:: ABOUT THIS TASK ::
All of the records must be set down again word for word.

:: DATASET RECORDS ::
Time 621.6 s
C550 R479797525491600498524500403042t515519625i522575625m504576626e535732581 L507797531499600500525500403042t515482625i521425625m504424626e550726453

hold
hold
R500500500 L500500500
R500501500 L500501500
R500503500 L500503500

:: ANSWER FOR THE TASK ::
Time 621.6 s
C550 R479797525491600498524500403042t515519625i522575625m504576626e535732581 L507797531499600500525500403042t515482625i521425625m504424626e550726453

hold
hold
R500500500 L500500500
R500501500 L500501500
R500503500 L500503500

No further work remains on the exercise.